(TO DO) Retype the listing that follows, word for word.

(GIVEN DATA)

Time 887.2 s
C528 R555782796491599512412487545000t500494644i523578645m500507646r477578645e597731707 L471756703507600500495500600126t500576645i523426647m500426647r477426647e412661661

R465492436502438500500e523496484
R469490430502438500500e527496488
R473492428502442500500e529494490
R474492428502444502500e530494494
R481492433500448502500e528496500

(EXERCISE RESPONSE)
Time 887.2 s
C528 R555782796491599512412487545000t500494644i523578645m500507646r477578645e597731707 L471756703507600500495500600126t500576645i523426647m500426647r477426647e412661661

R465492436502438500500e523496484
R469490430502438500500e527496488
R473492428502442500500e529494490
R474492428502444502500e530494494
R481492433500448502500e528496500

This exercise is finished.